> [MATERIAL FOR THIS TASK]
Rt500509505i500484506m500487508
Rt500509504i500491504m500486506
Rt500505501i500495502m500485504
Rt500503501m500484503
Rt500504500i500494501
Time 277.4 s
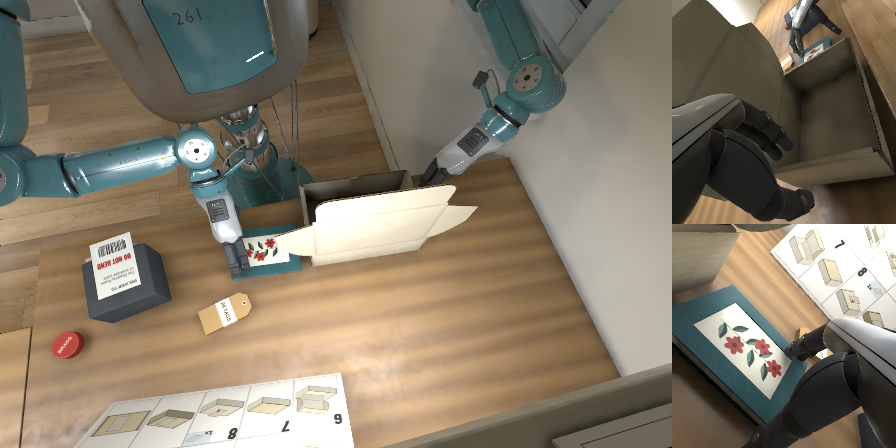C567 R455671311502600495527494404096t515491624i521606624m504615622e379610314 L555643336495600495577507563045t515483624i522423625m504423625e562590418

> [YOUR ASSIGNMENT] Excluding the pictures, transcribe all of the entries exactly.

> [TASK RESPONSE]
Rt500509505i500484506m500487508
Rt500509504i500491504m500486506
Rt500505501i500495502m500485504
Rt500503501m500484503
Rt500504500i500494501
Time 277.4 s
C567 R455671311502600495527494404096t515491624i521606624m504615622e379610314 L555643336495600495577507563045t515483624i522423625m504423625e562590418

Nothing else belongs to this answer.